Ainda na indústria, o ministro do Ambiente reforça a importância de se falar em eficiência de material: “De facto, é tão relevante como a eficiência energética quando se fala num mundo descarbonizado e que regenera recursos”. E quando se compara problemas como a poluição ou energia, em quase todos, no curto ou no médio-prazo, a tecnologia pode resolver o problema, mas quando a problemática se prende com materiais, o cenário é totalmente diferente: “Uma matéria-prima quando acabar, acabou. E não há mesmo forma de a recuperar”. E, por isso, atenta o ministro, é fundamental começar a pensar na “utilização de novos materiais”, que sejam “mais eficientes”, em “reduzir a zero o desperdício” e tentar “reutilizar esse desperdício”. E tudo começa na “concepção”, no “desenho” e no “processo”, refere, destacando que é esse o compromisso do setor do calçado. Foi exatamente a pensar na perspetiva dos materiais e da eficiência que o Ministério do Ambiente e da Ação Climática lançou o desafio de construir no setor do calçado um projeto de bioeconomia: “Estou grato por todo o trabalho que foi desenvolvido”. E, neste momento, segundo o ministro, dentro do Plano de Recuperação e Resiliência (PRR) estão disponíveis “150 milhões de euros” para serem lançados “três grandes projetos de bioeconomia” em três setores-chave da economia portuguesa, em que um deles é o setor do calçado.

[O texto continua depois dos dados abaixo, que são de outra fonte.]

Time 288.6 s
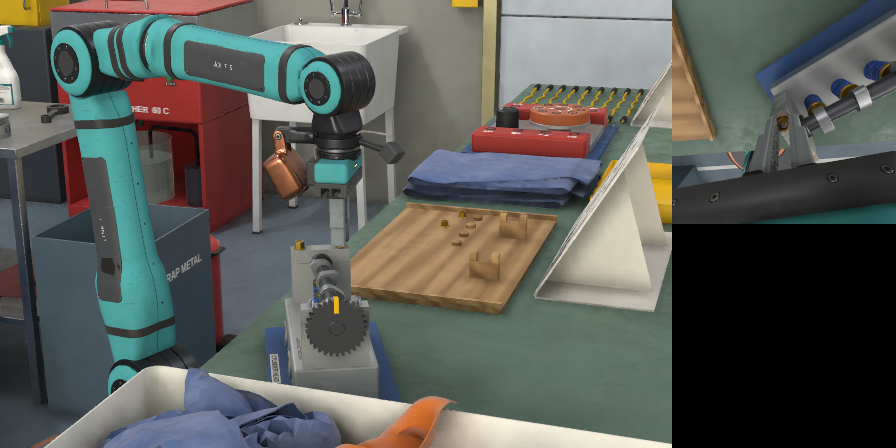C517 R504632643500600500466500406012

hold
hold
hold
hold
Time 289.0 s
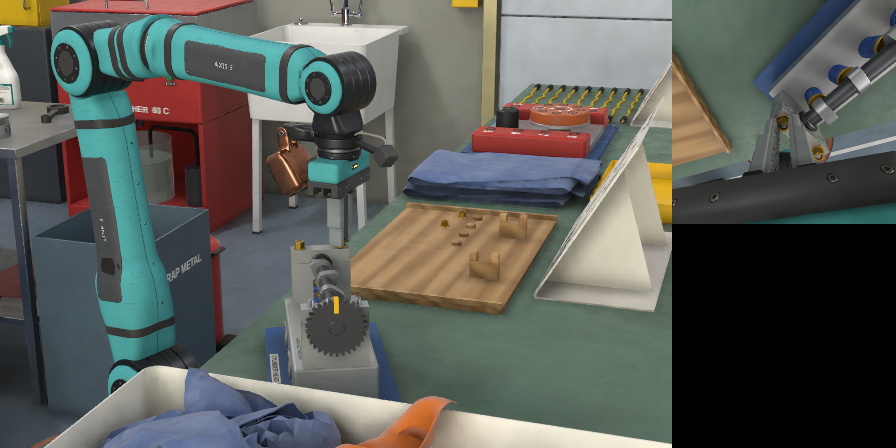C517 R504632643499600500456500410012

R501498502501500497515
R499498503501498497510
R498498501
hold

Ao nível da “promoção e inovação dos novos materiais”, da “promoção de simbioses industriais”, do “potencial de novos modelos de reciclagem pós e pré-consumo”, da “formação do ecodesign e no trabalhar o mercado na sensibilização da sociedade”, Matos Fernandes está convencido que há uma “oportunidade única” para o “setor da moda”, quer seja no têxtil, quer seja no calçado. “Não tenhamos dúvidas, temos que pensar que a economia circular não é a salvação do planeta como também a bioeconomia não será a solução para uma economia neutra em carbono. É mesmo da conjunção destas e de outras dimensões que vamos ter que falar e construir”, refere.

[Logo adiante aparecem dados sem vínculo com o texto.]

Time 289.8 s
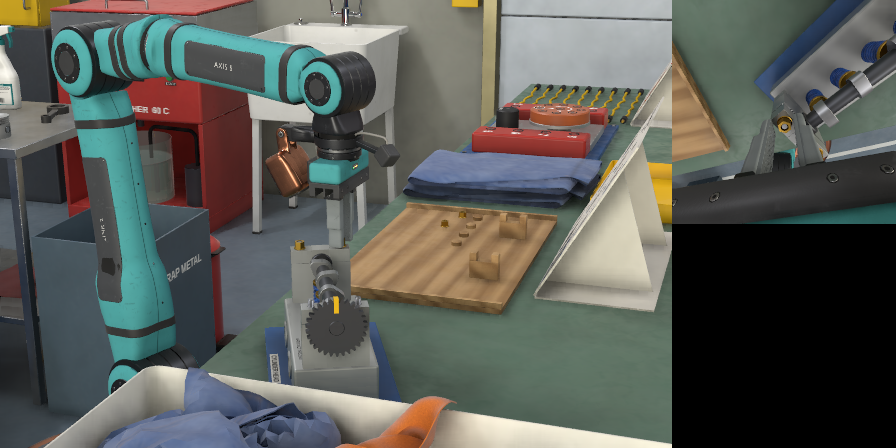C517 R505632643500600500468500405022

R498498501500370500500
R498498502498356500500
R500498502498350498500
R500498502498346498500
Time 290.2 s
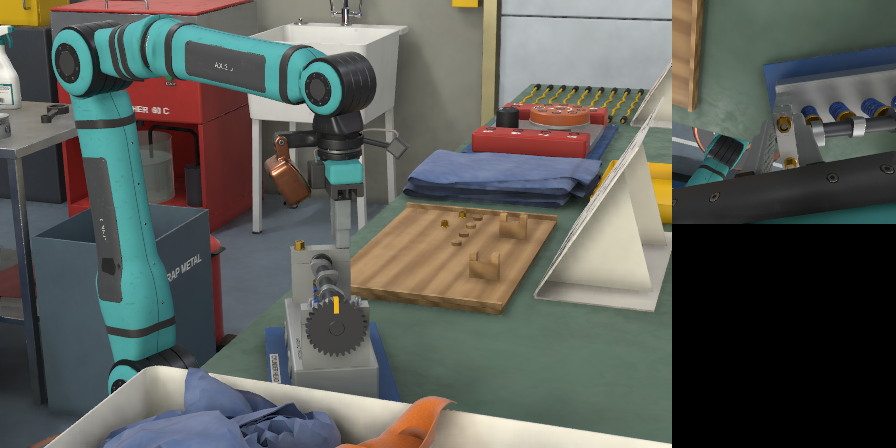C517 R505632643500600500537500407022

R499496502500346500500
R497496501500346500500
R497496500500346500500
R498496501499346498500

Mesmo em tempo de pandemia, o ministro do Ambiente acredita que a transformação vai acontecer e será de forma rápida: “Vamos sair (da crise) com vontade de caminhar depressa sem usar os sapatos do passado mas sim os sapatos do futuro na corrida que temos pelo futuro”. E o setor do calçado vai estar numa “dupla” linha da frente: “Na linha da frente de criar emprego qualificado e bem-estar para aqueles que dependem do setor e, ao mesmo tempo, contribuir decisivamente para o projeto neutralidade carbónica e para que Portugal honre os compromissos que tem para com os seu concidadãos e para com todo mundo neste setor que é essencial para as gerações futuras”, remata.